Monday, Jan. 18, 1943
The Barnes Among Women
When Djuna Barnes showed her first oil painting, Portrait of Alice, at Peggy Guggenheim's Manhattan gallery last week, many critics were surprised to find that the woman who wrote Nightwood (1937) could paint with similar distinction. In Nightwood no less magisterial and exacting a critic than T. S, Eliot found "the great achievement of a style, the beauty of phrasing, the brilliance of wit and characterization, and a quality of horror and doom very nearly related to that of Elizabethan tragedy."
Now the output of original and talented Djuna Barnes consists of a total of six paintings and six peculiar books. The Portrait of Alice is a full-length study of a woman in a burgundy robe standing against a background of gold. It suggests the quality as well as the style of the great Italian primitives. Asked last week how she came to paint Alice (1934), Djuna Barnes said: "I asked myself one day, why not paint a painting? ... I painted most of it on my hands & knees, because I couldn't afford an easel."
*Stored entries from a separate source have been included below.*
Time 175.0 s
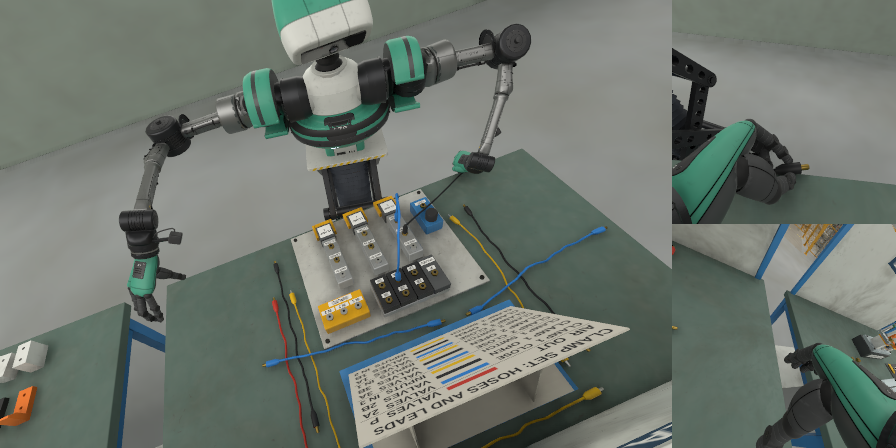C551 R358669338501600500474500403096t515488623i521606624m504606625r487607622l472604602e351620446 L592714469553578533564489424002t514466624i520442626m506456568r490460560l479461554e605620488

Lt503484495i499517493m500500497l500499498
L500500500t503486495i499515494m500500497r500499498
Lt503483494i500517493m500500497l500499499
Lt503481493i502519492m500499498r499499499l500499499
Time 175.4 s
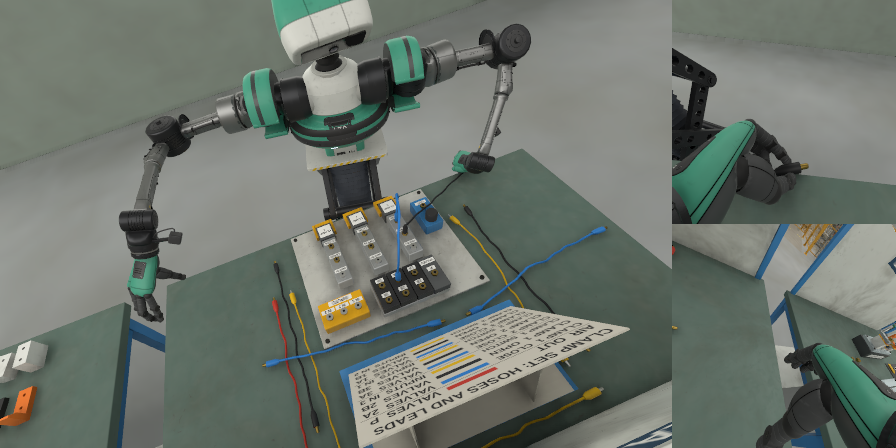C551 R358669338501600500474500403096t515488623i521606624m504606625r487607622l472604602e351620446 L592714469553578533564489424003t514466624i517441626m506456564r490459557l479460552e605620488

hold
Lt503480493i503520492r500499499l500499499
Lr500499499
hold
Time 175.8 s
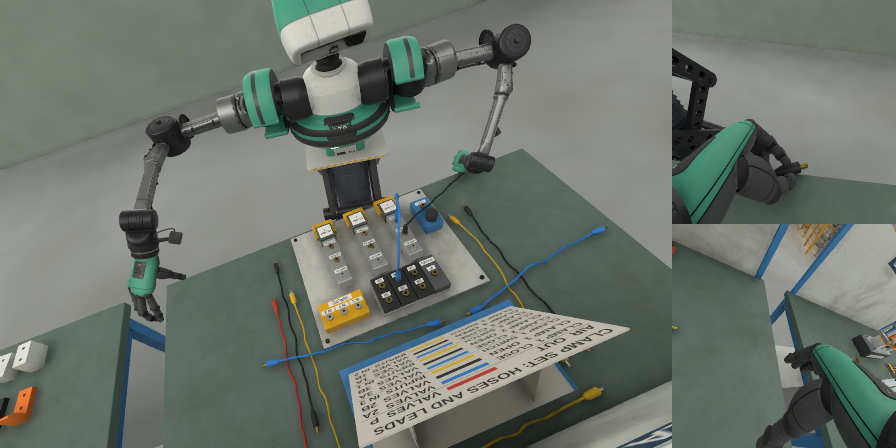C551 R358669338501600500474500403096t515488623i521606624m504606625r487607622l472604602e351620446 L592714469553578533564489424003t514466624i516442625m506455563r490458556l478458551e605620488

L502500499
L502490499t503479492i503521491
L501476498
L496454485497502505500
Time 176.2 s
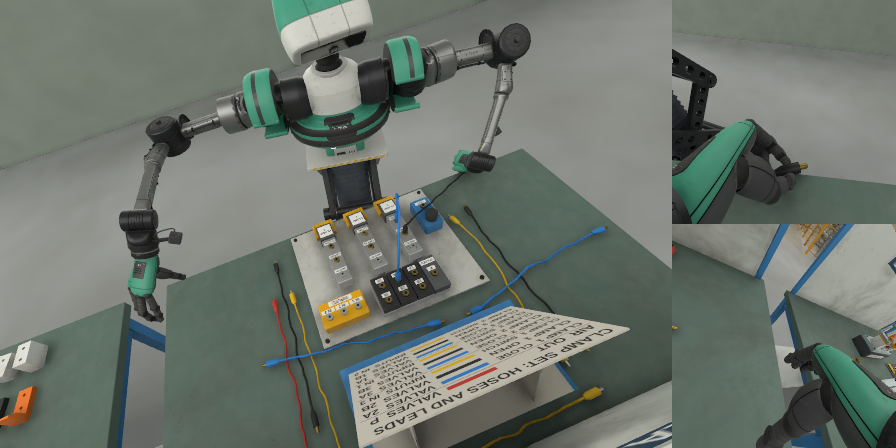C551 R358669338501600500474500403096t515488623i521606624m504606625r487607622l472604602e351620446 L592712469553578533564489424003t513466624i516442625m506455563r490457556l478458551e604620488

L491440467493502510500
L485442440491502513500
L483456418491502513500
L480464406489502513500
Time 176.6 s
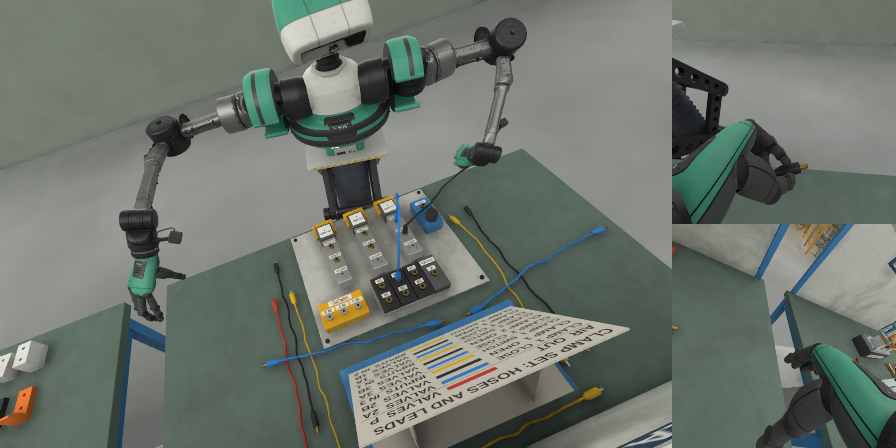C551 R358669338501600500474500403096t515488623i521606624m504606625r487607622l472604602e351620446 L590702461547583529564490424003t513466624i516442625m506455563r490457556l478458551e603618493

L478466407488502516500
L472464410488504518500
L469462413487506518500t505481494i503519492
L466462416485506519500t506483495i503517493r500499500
Thin, pale, 50-year-old Djuna Barnes was born in Cornwall-on-the-Hudson. Her father was a jack of all talents who played five musical instruments, so disliked his father that he changed his name Buddington to Barnes. Djuna was named after Prince Djalma in The Wandering Jew, but her young brother's mispronunciation changed everything. She prefers to call herself The Barnes.
The Barnes studied art at Pratt Institute in Brooklyn, later at Manhattan's Art Students' League. She started to earn her living on the Brooklyn Eagle as an illustrator and reporter. For the New York Press she covered "Gyp the Blood." For the World she did "stunt" stories, including being hugged by a New York gorilla, being forcibly fed in order to tell what it felt like. For McCall's Magazine she went (o Europe, interviewed the American-born Duchess of Marlborough in her fabulous Blenheim Palace. Said the Duchess: "This may be a palace, but there isn't one decent bathroom in the whole bloody place."
In 1928 her novel Ryder, written in many different styles, parodyed Fielding, the Bible, Chaucer. That same year The Barnes published, privately and anonymously, her self-illustrated Ladies Almanack ("showing their Signs and their tides; their Moons and their Changes; the Seasons as it is with them; their Eclipses and Equinoxes; as well as a full Record of diurnal and nocturnal Distempers"). Says The Barnes: "By tramping the Paris streets I sold about 500 copies to bookstores and friends. Ten copies shipped to the U.S. were banned. The remainder are in France, in the hands of the Nazis."
With Nightwood, critics began to be impressed. Nightwood was filled with such passages as the eloquent Dr. O'Connor's description of his London evening: "Well I went off under London Bridge, and what should I see? A Tuppeny Upright! And do you know what a Tuppeny Upright might be? A Tuppeny is an old-time girl, and London Bridge is her last stand, as the last stand for a grue is Marseilles if she doesn't happen to have enough pocket money to get to Singapore. For tuppence, an Upright is all anyone can expect. They used to walk along slowly, all ruffles and rags, with big terror hats on them, a pin stuck over the eye and slap up through the crown, half their shadows on the ground and the other half crawling along the wall beside them; ladies of the haute sewer taking their last stroll, sauntering on their last Rotten Row, going slowly along in the dark, holding up their badgered flounces, or standing still, silent and as indifferent as the dead, as if they were thinking of better days, or waiting for something that they had been promised when they were little girls; their poor damned dresses hiked up and falling away over the rump, all gathers and braid, like a Crusader's mount, with all the trappings gone sideways with misery."
In a dark, one-room apartment in Greenwich Village last week Djuna Barnes said she was "writing one more book, painting one more picture," felt she was "going slightly mad."